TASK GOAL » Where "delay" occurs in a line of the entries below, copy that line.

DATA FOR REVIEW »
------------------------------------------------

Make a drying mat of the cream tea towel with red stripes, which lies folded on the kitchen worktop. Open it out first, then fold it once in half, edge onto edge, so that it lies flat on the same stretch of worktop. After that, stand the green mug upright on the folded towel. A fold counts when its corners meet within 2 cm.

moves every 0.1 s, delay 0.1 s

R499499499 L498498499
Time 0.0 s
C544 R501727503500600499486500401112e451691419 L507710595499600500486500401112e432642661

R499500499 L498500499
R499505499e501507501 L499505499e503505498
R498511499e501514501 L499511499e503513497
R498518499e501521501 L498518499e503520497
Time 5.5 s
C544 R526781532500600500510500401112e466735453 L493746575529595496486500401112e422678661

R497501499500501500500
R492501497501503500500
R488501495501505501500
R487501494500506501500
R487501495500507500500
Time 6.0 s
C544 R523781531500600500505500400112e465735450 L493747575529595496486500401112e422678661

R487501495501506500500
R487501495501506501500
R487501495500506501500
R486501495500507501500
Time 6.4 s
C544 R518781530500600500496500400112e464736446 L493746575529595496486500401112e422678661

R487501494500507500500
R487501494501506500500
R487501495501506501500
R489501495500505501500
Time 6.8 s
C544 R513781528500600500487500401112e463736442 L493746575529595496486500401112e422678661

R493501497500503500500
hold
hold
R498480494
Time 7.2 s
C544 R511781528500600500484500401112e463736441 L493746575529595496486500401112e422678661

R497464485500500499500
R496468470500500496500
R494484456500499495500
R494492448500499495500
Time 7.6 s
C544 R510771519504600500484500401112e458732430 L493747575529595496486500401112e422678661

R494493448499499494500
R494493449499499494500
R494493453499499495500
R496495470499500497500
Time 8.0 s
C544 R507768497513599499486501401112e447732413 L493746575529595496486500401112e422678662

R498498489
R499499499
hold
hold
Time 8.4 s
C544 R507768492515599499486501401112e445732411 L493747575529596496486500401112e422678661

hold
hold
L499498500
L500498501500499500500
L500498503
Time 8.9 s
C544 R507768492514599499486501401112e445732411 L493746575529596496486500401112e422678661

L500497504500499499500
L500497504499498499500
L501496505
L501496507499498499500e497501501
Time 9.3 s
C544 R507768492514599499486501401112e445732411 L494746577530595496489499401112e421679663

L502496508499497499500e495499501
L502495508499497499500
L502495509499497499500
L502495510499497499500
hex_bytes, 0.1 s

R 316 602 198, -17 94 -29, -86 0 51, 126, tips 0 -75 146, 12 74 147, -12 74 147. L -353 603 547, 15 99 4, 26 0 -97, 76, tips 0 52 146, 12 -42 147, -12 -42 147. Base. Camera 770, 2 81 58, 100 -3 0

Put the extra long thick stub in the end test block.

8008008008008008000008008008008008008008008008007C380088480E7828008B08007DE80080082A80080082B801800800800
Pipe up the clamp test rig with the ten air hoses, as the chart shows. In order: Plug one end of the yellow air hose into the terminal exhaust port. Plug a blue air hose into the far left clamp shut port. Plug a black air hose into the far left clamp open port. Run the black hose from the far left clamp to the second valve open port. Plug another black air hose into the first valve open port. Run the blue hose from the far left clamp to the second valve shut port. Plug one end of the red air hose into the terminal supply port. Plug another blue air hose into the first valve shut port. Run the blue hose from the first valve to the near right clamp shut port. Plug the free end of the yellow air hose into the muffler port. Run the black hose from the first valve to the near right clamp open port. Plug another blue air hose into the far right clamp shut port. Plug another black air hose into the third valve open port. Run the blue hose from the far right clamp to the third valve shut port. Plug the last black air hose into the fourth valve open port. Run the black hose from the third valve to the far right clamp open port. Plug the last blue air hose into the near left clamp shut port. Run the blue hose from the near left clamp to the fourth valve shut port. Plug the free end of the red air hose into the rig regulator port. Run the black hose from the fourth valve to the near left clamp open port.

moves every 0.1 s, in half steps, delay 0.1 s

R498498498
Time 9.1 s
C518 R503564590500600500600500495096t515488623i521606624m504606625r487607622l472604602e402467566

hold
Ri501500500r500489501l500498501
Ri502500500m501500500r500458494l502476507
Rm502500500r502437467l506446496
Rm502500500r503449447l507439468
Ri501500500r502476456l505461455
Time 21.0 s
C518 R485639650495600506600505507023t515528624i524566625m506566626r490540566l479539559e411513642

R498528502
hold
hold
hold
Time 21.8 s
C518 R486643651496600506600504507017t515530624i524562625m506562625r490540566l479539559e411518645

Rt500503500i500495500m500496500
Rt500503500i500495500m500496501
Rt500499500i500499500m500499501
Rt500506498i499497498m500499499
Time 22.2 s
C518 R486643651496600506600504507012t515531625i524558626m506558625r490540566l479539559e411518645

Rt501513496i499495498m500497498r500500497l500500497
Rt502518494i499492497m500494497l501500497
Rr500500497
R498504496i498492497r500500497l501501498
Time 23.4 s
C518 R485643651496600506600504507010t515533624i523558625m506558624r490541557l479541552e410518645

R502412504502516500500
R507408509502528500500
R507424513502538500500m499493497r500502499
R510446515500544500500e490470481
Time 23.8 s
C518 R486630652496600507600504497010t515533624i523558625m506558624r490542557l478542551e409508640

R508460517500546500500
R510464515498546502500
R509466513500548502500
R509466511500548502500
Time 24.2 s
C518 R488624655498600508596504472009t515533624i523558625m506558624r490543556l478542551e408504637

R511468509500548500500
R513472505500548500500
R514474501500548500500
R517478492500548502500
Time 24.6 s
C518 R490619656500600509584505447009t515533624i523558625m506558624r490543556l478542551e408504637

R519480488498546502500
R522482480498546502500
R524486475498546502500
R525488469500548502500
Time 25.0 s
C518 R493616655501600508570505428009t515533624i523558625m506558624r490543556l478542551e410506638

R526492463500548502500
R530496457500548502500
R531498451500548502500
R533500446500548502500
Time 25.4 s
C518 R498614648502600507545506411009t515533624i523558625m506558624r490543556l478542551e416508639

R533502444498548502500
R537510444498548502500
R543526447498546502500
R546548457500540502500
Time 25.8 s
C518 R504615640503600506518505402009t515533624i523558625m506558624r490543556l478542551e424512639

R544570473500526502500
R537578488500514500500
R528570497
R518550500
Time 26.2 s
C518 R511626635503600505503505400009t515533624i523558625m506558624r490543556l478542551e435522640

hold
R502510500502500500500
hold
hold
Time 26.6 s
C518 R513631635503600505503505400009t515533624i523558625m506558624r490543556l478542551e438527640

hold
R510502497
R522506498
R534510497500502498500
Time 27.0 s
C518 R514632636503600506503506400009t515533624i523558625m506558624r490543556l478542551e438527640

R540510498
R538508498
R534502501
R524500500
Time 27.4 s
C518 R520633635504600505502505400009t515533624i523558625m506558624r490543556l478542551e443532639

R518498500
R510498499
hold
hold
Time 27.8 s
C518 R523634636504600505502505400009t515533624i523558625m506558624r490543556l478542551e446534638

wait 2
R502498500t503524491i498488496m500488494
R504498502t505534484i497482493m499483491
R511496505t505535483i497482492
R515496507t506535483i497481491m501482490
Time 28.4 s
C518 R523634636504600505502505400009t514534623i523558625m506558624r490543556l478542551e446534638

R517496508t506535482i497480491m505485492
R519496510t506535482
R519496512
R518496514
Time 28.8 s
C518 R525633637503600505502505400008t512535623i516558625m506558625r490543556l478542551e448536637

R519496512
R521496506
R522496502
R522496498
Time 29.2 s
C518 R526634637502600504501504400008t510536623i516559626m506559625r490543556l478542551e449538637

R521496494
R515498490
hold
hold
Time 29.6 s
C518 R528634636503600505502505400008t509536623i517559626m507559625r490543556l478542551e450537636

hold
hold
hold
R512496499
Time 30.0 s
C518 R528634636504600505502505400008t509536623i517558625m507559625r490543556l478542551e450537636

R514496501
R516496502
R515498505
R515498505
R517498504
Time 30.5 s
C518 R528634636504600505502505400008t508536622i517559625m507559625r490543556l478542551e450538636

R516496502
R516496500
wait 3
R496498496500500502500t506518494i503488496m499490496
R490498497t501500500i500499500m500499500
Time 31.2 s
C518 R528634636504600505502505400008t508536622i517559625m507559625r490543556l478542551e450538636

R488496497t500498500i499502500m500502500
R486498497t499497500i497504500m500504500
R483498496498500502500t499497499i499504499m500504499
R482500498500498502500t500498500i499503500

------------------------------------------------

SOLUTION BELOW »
moves every 0.1 s, delay 0.1 s
moves every 0.1 s, in half steps, delay 0.1 s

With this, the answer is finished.